Morocco’s players stood at attention ahead of Tuesday’s World Cup knockout game against Spain for the country’s national anthem, although quite a few seemed to struggle with the lyrics.
It wasn’t an act of protest, it was just that the anthem wasn’t theirs as eight of the eleven Moroccan starters were born somewhere other than Morocco. But they still have four days to learn the song after upsetting Spain with penalties after 120 goalless minutes and becoming the first African side to reach the quarter-finals of a World Cup since 2010.
“When you’re in the thick of it, you don’t even realize what you’ve just achieved,” said goalkeeper Yassine Bounou. “We have to stay focused. Perhaps in time we will see what we have achieved.”
Here’s a little bit of what Morocco, the surprise team of this World Cup, has achieved: It eliminated Belgium and Croatia – both top-three finishers at the last World Cup – in the first round to become the first African team to do so this century win his group. They have gone 390 minutes without their opponents scoring a goal, with the only goal conceded being an own goal.
And it capped that on Tuesday by withstanding a relentless attack from a Spanish side that had possession for almost 80% of the game, fired more than twice as often and completed more than four times as many passes. But the ball never went into the net, not even in a penalty shoot-out, making Morocco the first African nation to advance on penalties at a World Cup.
“You know, when you have a goalkeeper like ours, you have a chance to go through,” said Walid Regragui, Morocco’s French-born coach.
Everyone in the Moroccan team comes from different places, which is part of their strength. In a truly global World Cup – at least 136 players, nearly one in five, representing countries they weren’t born in – Morocco is the ultimate united nation, with 14 of the 26 players in their squad born elsewhere.
Regragui, who took over the side after Vahid Halilhodzic was sacked in August, urged the Moroccan FA to open the national team to anyone who qualified. The team has not lost a game since then.
“For myself, I often fight for it with my country,” he said. “Before this World Cup, we had a lot of problems with the European-born boys and the Moroccan-born boys.”
On Tuesday he beat Spain with a Canadian-born goalkeeper and successful penalty kicks from players born in the Netherlands and Spain.
“Today I think it showed the world that every Moroccan with his passport is Moroccan,” said Regragui, who was born in Paris to Moroccan parents. “If he gets into the national team you want to die, you want to fight. And I want to show that. And now we have an example.
“You have a different football. They have some players who were born in Italy, some players from Spain, players from France, the Netherlands and Belgium. Every country has a football culture and you make a milkshake out of that.”
Morocco is hardly an outlier. More than a third of the Tunisian World Cup squad was French-born, and five other World Cup teams had rosters that were at least a quarter foreign-born.

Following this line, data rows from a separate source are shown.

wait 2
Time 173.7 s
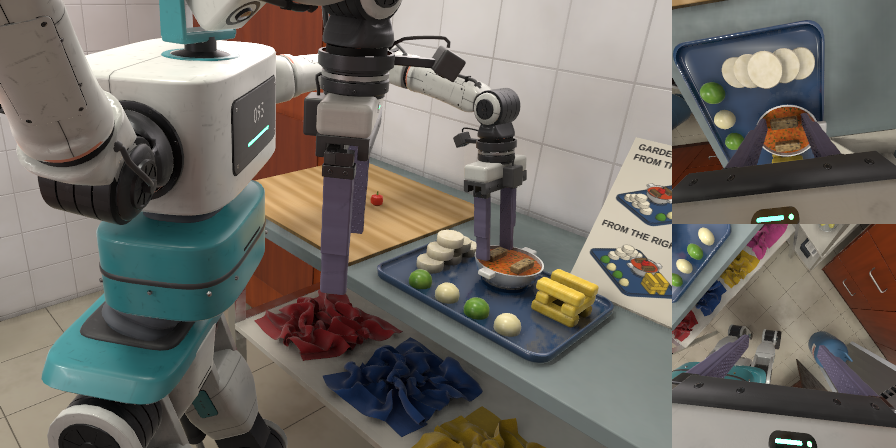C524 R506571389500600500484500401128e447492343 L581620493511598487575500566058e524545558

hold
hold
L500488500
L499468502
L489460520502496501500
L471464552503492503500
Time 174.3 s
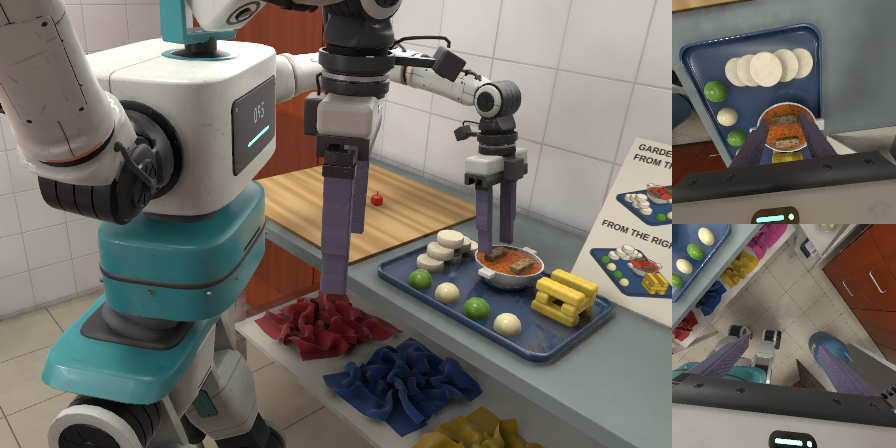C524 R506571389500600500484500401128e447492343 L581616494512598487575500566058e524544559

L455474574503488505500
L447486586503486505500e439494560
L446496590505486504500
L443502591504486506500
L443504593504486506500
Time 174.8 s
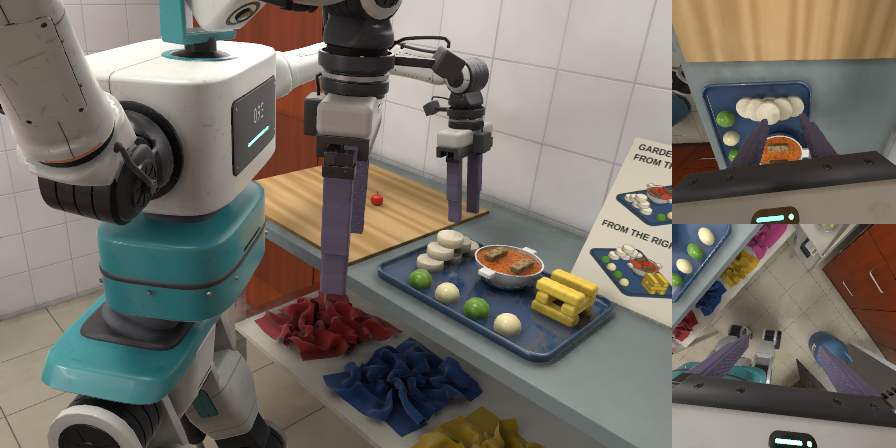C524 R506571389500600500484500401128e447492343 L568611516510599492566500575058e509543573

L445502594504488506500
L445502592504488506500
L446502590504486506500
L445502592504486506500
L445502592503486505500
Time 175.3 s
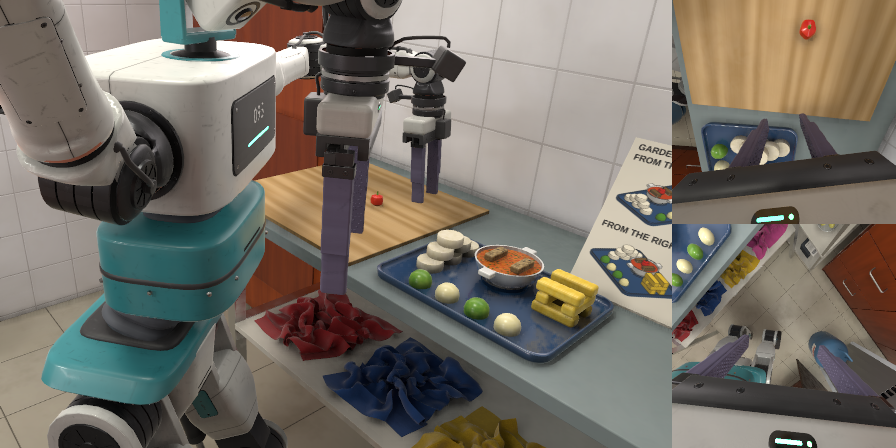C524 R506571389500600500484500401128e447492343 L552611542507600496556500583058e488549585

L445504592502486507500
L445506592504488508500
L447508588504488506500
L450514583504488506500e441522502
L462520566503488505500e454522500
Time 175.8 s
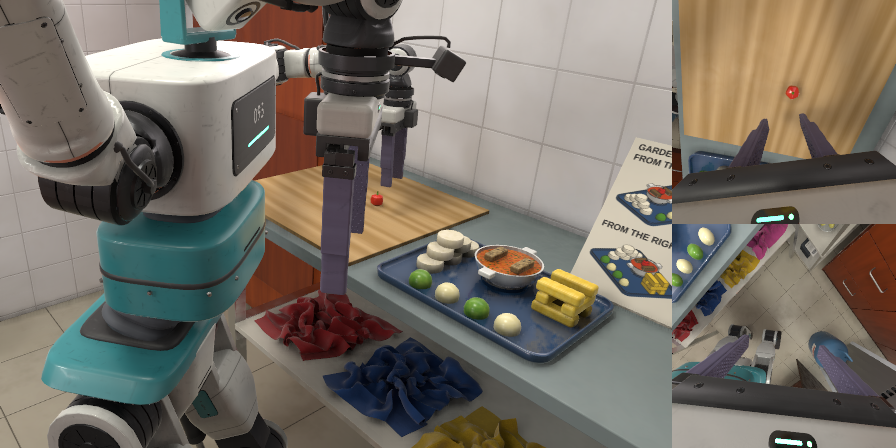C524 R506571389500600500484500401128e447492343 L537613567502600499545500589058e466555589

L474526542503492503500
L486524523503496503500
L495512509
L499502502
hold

But Morocco are the only ones left and they reached the quarter-finals with a performance that was more guts than cunning, more tenacity than technique.

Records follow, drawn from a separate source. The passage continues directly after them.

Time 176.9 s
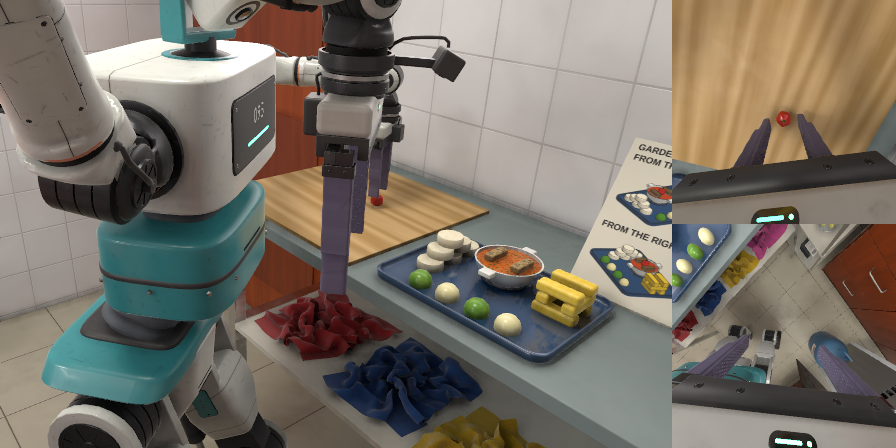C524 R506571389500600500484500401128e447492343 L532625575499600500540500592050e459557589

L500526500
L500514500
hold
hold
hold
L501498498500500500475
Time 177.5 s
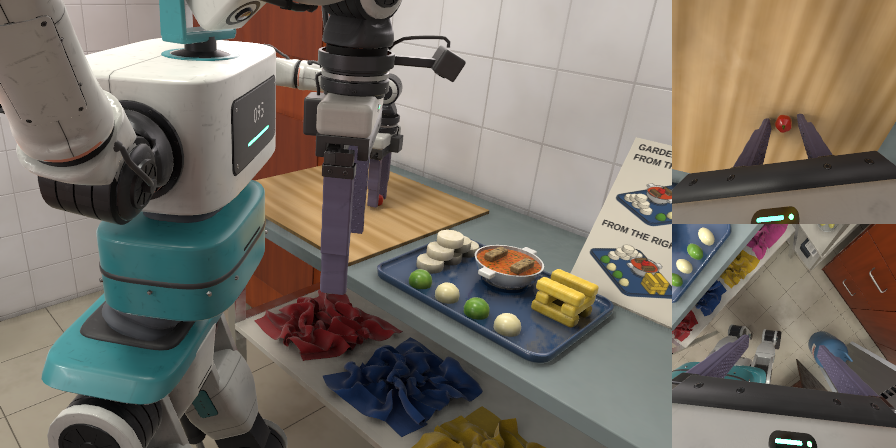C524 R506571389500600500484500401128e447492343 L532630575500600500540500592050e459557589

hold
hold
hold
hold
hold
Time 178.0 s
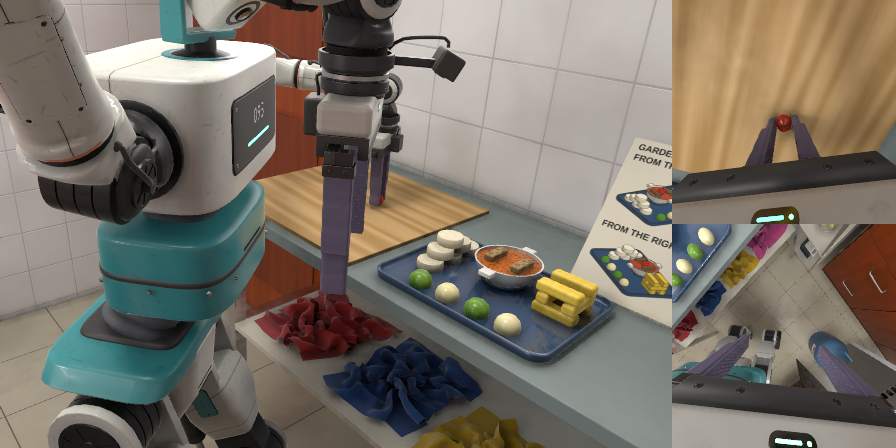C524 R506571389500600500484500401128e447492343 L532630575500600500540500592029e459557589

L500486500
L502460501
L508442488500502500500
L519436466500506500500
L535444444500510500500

“We knew we wouldn’t have much possession,” said Regragui. “We were humble enough to say that we are not France, Belgium or Germany.”
So Morocco remained patient and waited for opportunities that rarely presented themselves. As a result, Morocco managed just two shots on goal in 120 minutes – but more importantly, they gave up just one to Spain.
“Of course we want to go down in the history books. We’re trying to get some momentum here in Africa. Many African teams are making great strides.”
— Walid Regragui, Morocco’s French-born coach
“We didn’t want to play on penalties,” said Regragui. “But we knew we had one of the best goalkeepers in the world.”
And Bounou, who plays soccer for Sevilla, didn’t disappoint, saving two penalties and watching another ricochet off the right post.
“There’s a bit of feeling, a bit of luck,” said Bounou. “You know what punishments are like.”
That left Paris Saint-Germain defender Achraf Hakimi, who was born in Spain and raised in Real Madrid’s academy, to deliver the dagger with a panenka that ended the World Cup for the 2010 champions.
After that, Morocco’s jubilant players threw Bounou in the air, then chased Regragui and did the same to him. In the dressing room, the coach took a call from Morocco’s King Mohammed VI. who congratulated the team on becoming the first Moroccan to advance to the round of 16 and the first to win more than one match at a World Cup.
But Regragui made it clear that his team’s mission is not over yet. No African team has won a World Cup quarter-final; a win over Portugal on Saturday would make Morocco first.
“Of course we want to go down in the history books,” he said. “We’re trying to get some momentum here in Africa. Many African teams are making great strides.”
Even those who are not completely African.
“I’m international. I grew up in France. And I studied in France to become a coach,” said Regragui, who played 45 games as a defender for Morocco. “But I was fortunate to have the support of my country.”